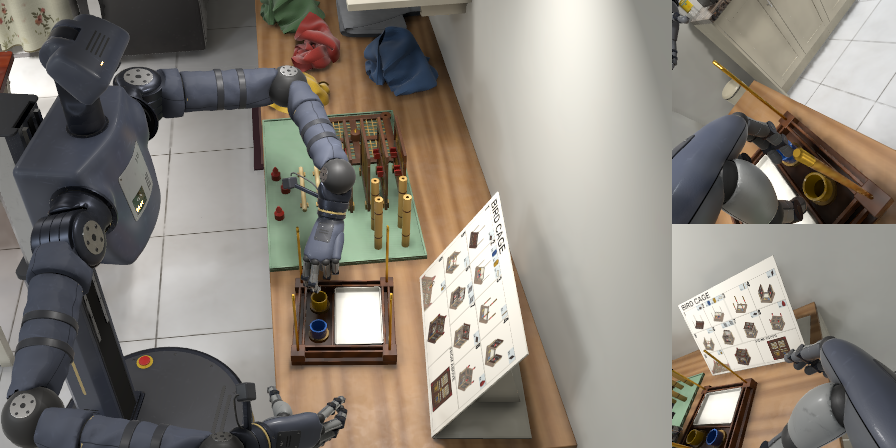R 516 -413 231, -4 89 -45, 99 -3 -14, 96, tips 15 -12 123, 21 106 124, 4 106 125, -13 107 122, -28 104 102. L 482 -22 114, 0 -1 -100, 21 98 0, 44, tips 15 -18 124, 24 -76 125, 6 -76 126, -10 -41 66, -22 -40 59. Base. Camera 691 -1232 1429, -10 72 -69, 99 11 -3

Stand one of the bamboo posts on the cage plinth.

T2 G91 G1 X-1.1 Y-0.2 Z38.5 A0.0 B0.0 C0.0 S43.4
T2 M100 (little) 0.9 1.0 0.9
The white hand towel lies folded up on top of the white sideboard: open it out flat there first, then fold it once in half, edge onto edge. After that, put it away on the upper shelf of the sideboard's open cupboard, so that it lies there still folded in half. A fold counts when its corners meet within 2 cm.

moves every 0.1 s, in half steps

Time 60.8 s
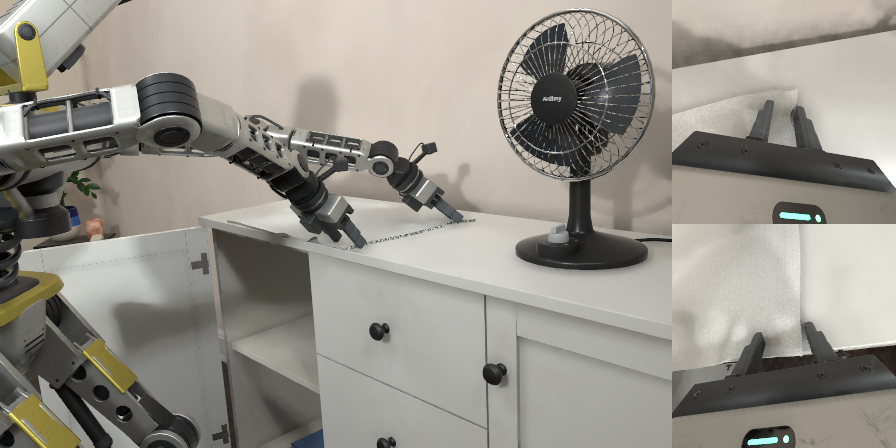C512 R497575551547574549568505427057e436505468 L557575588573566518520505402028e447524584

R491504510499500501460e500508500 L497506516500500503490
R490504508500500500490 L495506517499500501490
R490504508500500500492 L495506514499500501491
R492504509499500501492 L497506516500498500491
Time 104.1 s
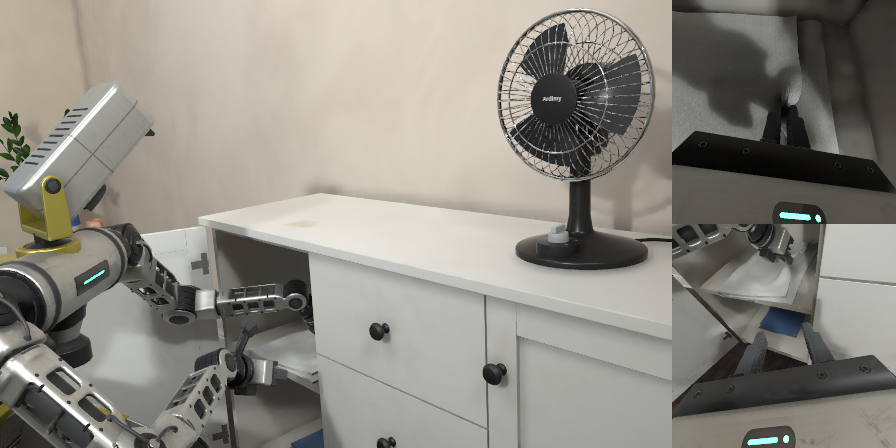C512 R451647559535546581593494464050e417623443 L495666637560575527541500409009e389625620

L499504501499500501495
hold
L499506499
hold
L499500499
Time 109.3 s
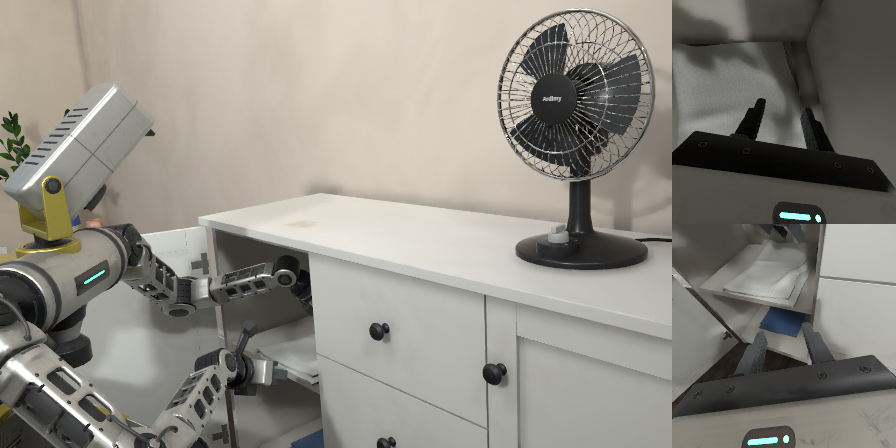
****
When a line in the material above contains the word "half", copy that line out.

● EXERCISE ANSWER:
The white hand towel lies folded up on top of the white sideboard: open it out flat there first, then fold it once in half, edge onto edge. After that, put it away on the upper shelf of the sideboard's open cupboard, so that it lies there still folded in half. A fold counts when its corners meet within 2 cm.
moves every 0.1 s, in half steps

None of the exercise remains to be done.